Chu C A, Sindelar D K, Neal D W, Cherrington A D
Department of Molecular Physiology and Biophysics, Vanderbilt University School of Medicine, Nashville, Tennessee 37232-0615, USA.
Am J Physiol. 1996 Jul;271(1 Pt 1):E127-37. doi: 10.1152/ajpendo.1996.271.1.E127.
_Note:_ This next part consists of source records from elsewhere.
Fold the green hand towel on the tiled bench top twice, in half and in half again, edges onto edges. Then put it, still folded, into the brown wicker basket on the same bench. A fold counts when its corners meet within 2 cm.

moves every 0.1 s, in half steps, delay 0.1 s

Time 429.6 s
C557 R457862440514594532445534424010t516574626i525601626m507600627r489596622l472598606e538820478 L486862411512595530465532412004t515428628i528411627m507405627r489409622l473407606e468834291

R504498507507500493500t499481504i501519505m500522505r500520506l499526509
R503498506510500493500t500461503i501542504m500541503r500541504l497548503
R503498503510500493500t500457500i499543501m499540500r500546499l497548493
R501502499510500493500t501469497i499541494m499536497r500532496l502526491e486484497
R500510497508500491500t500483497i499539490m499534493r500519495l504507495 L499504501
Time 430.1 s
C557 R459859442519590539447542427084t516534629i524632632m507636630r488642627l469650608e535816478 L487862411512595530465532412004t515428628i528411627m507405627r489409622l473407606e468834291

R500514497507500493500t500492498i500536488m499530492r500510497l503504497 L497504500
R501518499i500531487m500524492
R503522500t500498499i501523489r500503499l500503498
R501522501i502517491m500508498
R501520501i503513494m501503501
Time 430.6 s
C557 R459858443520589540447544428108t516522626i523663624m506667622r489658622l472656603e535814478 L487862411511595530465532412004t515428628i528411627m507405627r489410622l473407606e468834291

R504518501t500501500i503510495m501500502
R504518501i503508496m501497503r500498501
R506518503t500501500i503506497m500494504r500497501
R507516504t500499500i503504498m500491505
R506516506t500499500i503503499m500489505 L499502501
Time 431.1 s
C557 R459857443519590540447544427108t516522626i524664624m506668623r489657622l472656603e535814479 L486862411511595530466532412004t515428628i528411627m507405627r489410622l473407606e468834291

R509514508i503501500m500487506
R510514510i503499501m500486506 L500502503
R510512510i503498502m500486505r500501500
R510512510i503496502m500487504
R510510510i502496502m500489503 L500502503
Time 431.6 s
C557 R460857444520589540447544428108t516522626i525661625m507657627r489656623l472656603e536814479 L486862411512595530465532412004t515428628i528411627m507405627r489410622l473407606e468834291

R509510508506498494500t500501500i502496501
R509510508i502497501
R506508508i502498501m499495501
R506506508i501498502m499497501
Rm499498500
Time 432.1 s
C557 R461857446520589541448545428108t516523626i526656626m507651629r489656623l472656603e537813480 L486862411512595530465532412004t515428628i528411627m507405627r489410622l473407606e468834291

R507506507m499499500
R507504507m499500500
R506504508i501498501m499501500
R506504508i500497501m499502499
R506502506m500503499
The effects of catecholamines (CATS) infused into the hepatic portal vein were studied in ten 18-h-fasted conscious dogs. Glucose production (GP) and gluconeogenesis (GNG) were assessed using tracer ([3H]glucose, [14C]alanine) and arteriovenous difference techniques. Each experiment consisted of a 100-min equilibration, a 40-min basal, and two 90-min test periods. A pancreatic clamp (somatostatin + basal portal insulin and glucagon) was used to fix insulin and glucagon at basal levels. Propranolol (1 microgram.kg-1.min-1) and phentolamine (2 micrograms.kg-1.min-1) were infused intraportally during both test periods of the blockade group while a carrier solution was infused in the control group. Norepinephrine (NE; 100 ng.kg-1.min-1) and epinephrine (Epi; 40 ng.kg-1.min-1) were infused intraportally during the second test period of both protocols. Portal NE (70 +/- 46 to 8,404 +/- 674 and 162 +/- 57 to 6,530 +/- 624 pg/ml, respectively) and portal Epi (21 +/- 11 to 3,587 +/- 309 and 29 +/- 6 to 2,989 +/- 406 pg/ml, respectively) rose in the control and adrenergic blockade groups, respectively. The increases in arterial NE and Epi were modest in both groups. Intraportal infusion of CATS increased GP from 2.1 +/- 0.2 to 6.2 +/- 1.0 mg.kg-1.min-1 in the control group but did not change it (2.7 +/- 0.4 to 2.7 +/- 0.3 mg.kg-1.min-1) in the blockade group. Portal CATS had no effect on GNG in the presence or absence of adrenergic blockade (GNG rose from 0.7 +/- 0.2 to 0.9 +/- 0.2 and 0.8 +/- 0.2 to 1.0 +/- 0.2 mg.kg-1.min-1 in the control and blockade groups, respectively). In conclusion, portal infusion of catecholamines significantly augmented GP by selectively stimulating glycogenolysis. The increase in hepatic GP could be completely inhibited by intraportal adrenergic blockade.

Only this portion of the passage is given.